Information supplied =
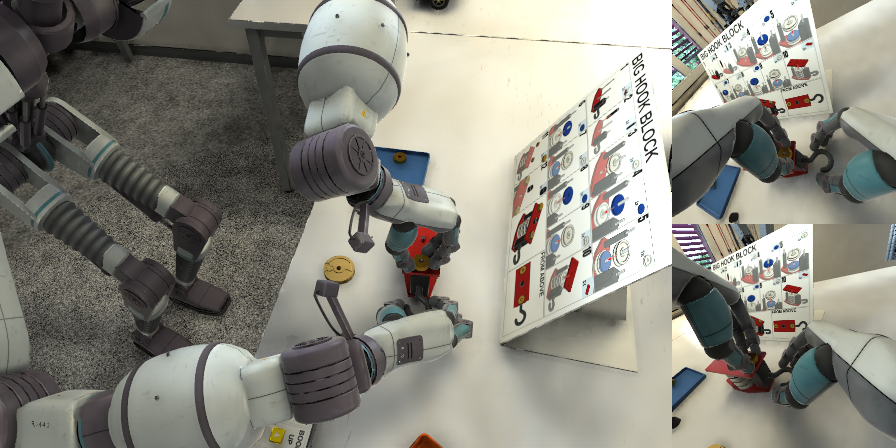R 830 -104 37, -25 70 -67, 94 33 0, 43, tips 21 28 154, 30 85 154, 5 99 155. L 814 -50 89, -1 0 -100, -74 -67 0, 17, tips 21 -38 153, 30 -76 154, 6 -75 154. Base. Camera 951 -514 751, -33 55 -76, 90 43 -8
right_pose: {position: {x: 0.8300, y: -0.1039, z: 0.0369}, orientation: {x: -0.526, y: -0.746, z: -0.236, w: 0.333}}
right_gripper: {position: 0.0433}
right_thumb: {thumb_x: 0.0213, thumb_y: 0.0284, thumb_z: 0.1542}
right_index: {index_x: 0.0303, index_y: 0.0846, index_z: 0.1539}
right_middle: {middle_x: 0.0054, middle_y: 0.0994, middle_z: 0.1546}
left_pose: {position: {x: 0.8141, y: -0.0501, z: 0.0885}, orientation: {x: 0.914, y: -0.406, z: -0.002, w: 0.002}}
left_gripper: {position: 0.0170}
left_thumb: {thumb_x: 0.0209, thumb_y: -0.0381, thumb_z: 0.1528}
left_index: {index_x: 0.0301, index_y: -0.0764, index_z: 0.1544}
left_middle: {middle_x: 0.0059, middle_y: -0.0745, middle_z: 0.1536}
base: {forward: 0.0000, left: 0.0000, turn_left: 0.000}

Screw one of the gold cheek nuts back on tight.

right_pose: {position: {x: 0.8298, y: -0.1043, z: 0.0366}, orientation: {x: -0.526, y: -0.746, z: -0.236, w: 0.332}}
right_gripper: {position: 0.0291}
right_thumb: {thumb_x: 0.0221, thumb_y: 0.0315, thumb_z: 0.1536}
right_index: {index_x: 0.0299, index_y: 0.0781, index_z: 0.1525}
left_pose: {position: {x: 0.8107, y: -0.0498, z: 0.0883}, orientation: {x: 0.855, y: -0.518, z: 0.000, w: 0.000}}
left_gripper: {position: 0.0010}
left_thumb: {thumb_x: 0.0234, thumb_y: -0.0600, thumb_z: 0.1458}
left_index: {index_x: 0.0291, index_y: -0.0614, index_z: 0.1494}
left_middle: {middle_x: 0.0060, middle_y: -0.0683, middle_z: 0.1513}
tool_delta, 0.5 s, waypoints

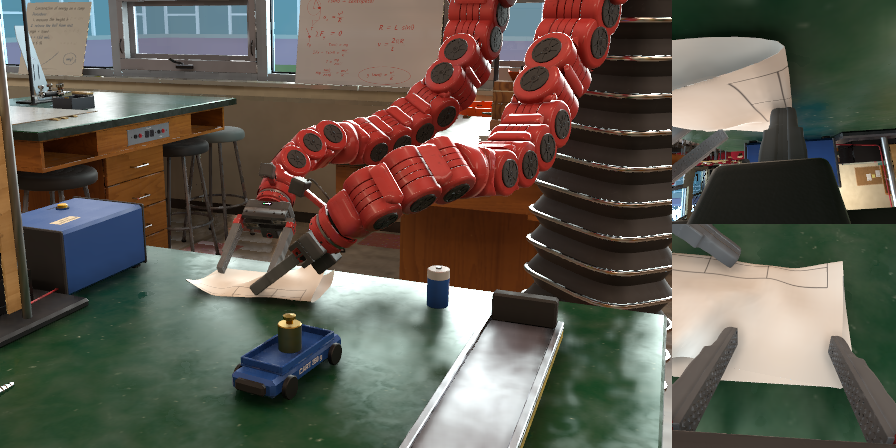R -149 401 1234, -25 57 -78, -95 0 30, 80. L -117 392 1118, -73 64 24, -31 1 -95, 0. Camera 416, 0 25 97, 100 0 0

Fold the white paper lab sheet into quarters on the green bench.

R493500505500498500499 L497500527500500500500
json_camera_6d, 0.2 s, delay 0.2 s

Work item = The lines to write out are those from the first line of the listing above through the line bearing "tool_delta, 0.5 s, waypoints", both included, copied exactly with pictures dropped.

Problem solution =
R 830 -104 37, -25 70 -67, 94 33 0, 43, tips 21 28 154, 30 85 154, 5 99 155. L 814 -50 89, -1 0 -100, -74 -67 0, 17, tips 21 -38 153, 30 -76 154, 6 -75 154. Base. Camera 951 -514 751, -33 55 -76, 90 43 -8
right_pose: {position: {x: 0.8300, y: -0.1039, z: 0.0369}, orientation: {x: -0.526, y: -0.746, z: -0.236, w: 0.333}}
right_gripper: {position: 0.0433}
right_thumb: {thumb_x: 0.0213, thumb_y: 0.0284, thumb_z: 0.1542}
right_index: {index_x: 0.0303, index_y: 0.0846, index_z: 0.1539}
right_middle: {middle_x: 0.0054, middle_y: 0.0994, middle_z: 0.1546}
left_pose: {position: {x: 0.8141, y: -0.0501, z: 0.0885}, orientation: {x: 0.914, y: -0.406, z: -0.002, w: 0.002}}
left_gripper: {position: 0.0170}
left_thumb: {thumb_x: 0.0209, thumb_y: -0.0381, thumb_z: 0.1528}
left_index: {index_x: 0.0301, index_y: -0.0764, index_z: 0.1544}
left_middle: {middle_x: 0.0059, middle_y: -0.0745, middle_z: 0.1536}
base: {forward: 0.0000, left: 0.0000, turn_left: 0.000}

Screw one of the gold cheek nuts back on tight.

right_pose: {position: {x: 0.8298, y: -0.1043, z: 0.0366}, orientation: {x: -0.526, y: -0.746, z: -0.236, w: 0.332}}
right_gripper: {position: 0.0291}
right_thumb: {thumb_x: 0.0221, thumb_y: 0.0315, thumb_z: 0.1536}
right_index: {index_x: 0.0299, index_y: 0.0781, index_z: 0.1525}
left_pose: {position: {x: 0.8107, y: -0.0498, z: 0.0883}, orientation: {x: 0.855, y: -0.518, z: 0.000, w: 0.000}}
left_gripper: {position: 0.0010}
left_thumb: {thumb_x: 0.0234, thumb_y: -0.0600, thumb_z: 0.1458}
left_index: {index_x: 0.0291, index_y: -0.0614, index_z: 0.1494}
left_middle: {middle_x: 0.0060, middle_y: -0.0683, middle_z: 0.1513}
tool_delta, 0.5 s, waypoints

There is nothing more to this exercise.